Medical devices are increasingly incorporating software and other computer elements, but software and computer patents are in the middle of a multi-year battle between different worldviews. This battle is destined to trap more and more medical device patents in a strange procedural limbo.
Ever since the Alice v. CLS Bank supreme court case in 2014 (and even a little before), the USPTO has been more reticent to grant software patents. USPTO officials likely felt burned by some high profile cases where they got bad press for issuing patents that were arguably too broad. The Alice case focused on the threshold question of whether some categories could be “eligible” for patenting in the first place, and it emphasized that wholly abstract ideas aren’t patentable.

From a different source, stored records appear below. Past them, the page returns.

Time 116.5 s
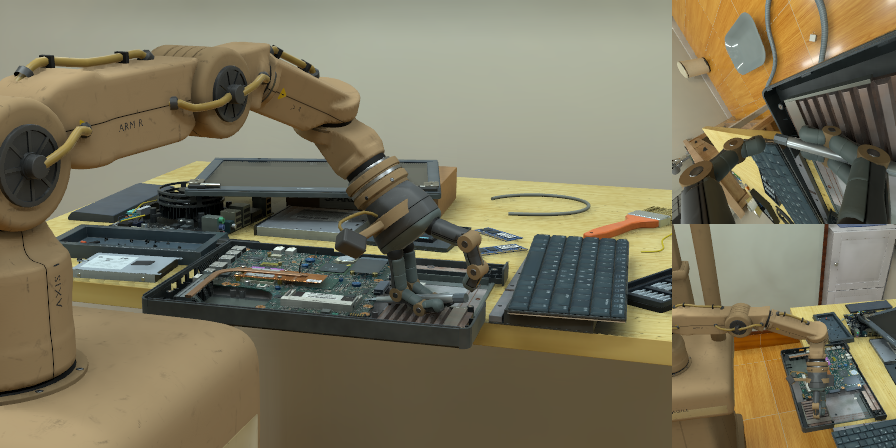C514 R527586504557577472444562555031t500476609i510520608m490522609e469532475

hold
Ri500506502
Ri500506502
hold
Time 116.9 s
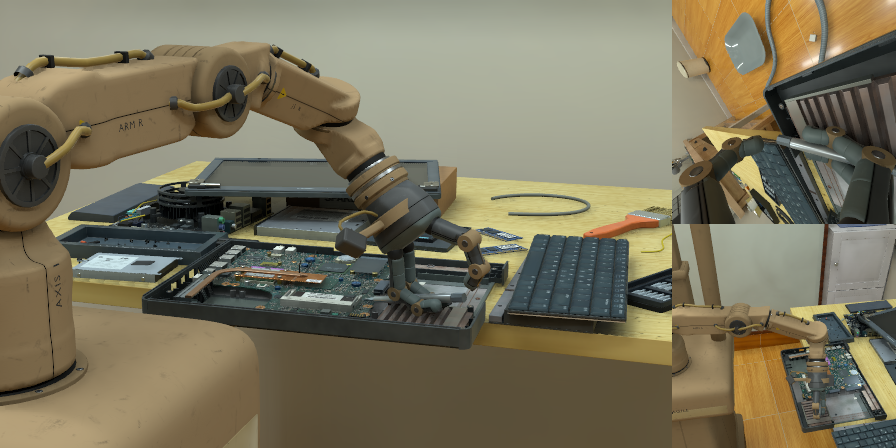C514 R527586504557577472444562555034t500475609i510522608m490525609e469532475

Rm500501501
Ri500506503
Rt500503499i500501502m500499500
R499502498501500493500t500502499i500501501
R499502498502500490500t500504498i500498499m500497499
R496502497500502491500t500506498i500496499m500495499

The Alice case didn’t resolve whether software as a broad category could be deemed ineligible for patents as a threshold matter, but it left enough wiggle room for many examiners (and judges) to treat it that way. This effect was intensified by the attitude of the Director of the USPTO under President Obama, who was formerly a lawyer for Google and did not appear to favor patent eligibility for new software patents. This was consistent with the general worldview of large companies, which do not need patents to break into the market.

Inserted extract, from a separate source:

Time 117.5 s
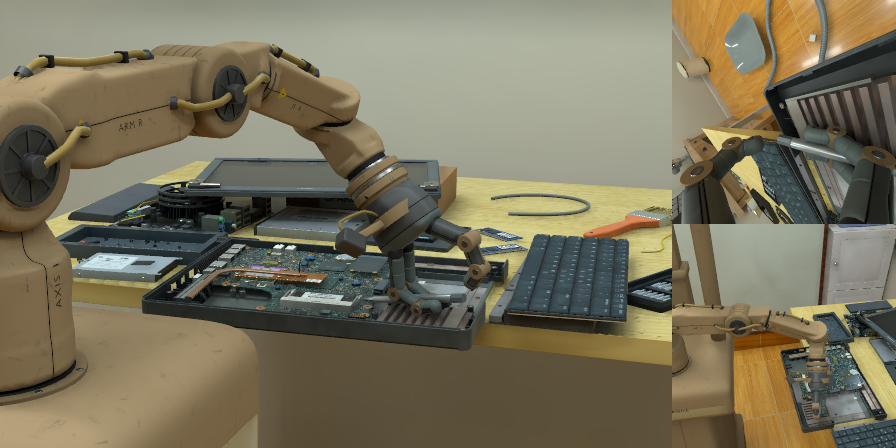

Now the pendulum is swinging back in the other direction for various reasons:
1. Software patent examiners are feeling more confident about where to draw the line between eligible and
not-eligible subject matter because many cases have been decided since Alice and they have more
experience under the changed law.
2. The new USPTO director appears to be generally more favorable to granting patents, including software
patents. Under his direction, the PTO has drafted guidance for its examiners that provides easy categories
designed to help examiners quickly get past the threshold patent eligibility question and move on to the more
substantive analysis of whether inventions are novel and non-obvious in view of the “prior art.” This guidance
will be issued in the next few weeks (after a long delay and revisions made by the DOJ, analysis by the
OMB, etc.)
There will be some residual bias among many software patent examiners and their supervisors at the PTO against eligibility for software patents, but the above factors will likely tend to overcome that bias over time.

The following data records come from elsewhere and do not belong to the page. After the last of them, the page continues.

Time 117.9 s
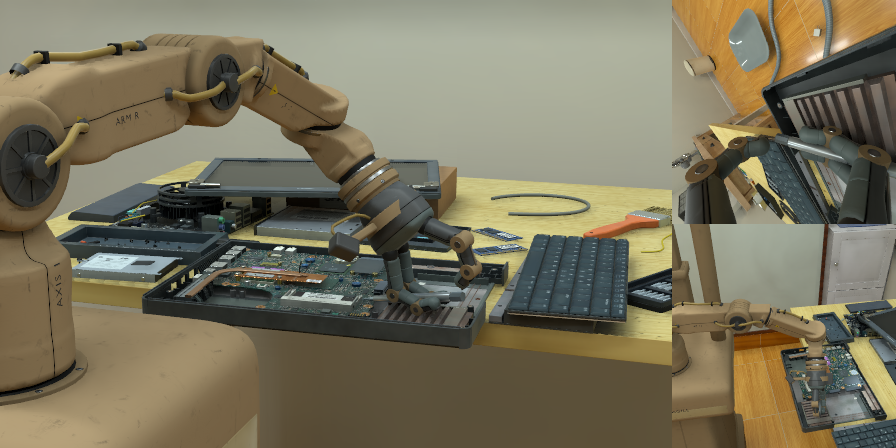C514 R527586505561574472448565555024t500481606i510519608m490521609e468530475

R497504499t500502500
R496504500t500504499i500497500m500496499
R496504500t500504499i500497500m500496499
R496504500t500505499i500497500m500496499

So what about the examiners specifically tasked with examining medical device patent applications? They are a year or two behind the curve, and they are currently rejecting medical device applications that have any software or computer component at an unreasonable rate. They are where the pure software examiners were several years ago. Many of them seem to be treating the software elements of any claim as a poison pill, even though many other clearly non-abstract elements are present and should easily make the claim patent eligible.
So a very interesting question over the next several months will be how these medical device examiners will react to the new guidance from the PTO Director. Will they catch up to their software examiner counterparts, or will they continue to lag and disproportionately reject smart devices, even though these devices are arguably the most novel and nonobvious medical devices being developed (in large part due to their software or computer aspects)?
Patent filers should seek to maintain patent strength and not seek overly broad patent scope, even if the PTO guidance seems to swing hard toward eligibility. The Courts will not necessarily agree with the PTO guidance, so the eligibility lessons learned in the software groups over the last several years should continue to be applied, no matter what happens in the near term on the PTO allowance rates for software and medical device patents.